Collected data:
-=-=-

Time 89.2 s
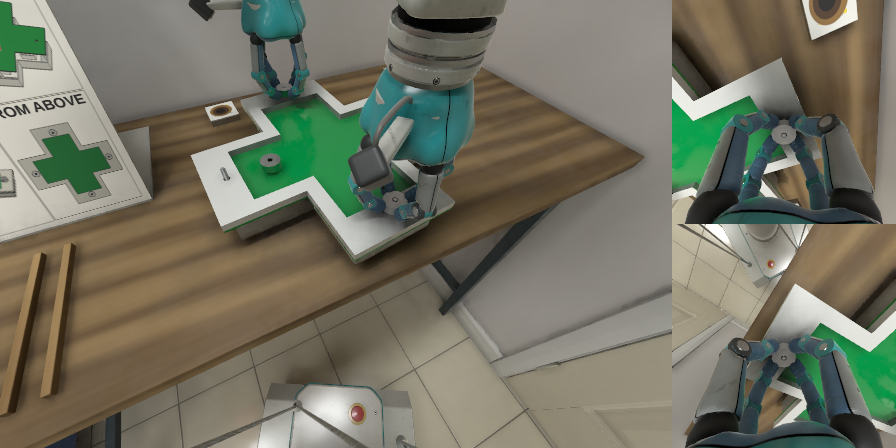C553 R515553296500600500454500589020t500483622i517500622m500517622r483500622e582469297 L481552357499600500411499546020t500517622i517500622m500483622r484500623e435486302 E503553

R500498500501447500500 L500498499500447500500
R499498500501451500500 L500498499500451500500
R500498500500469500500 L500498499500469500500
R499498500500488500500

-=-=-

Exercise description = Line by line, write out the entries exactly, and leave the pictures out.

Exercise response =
Time 89.2 s
C553 R515553296500600500454500589020t500483622i517500622m500517622r483500622e582469297 L481552357499600500411499546020t500517622i517500622m500483622r484500623e435486302 E503553

R500498500501447500500 L500498499500447500500
R499498500501451500500 L500498499500451500500
R500498500500469500500 L500498499500469500500
R499498500500488500500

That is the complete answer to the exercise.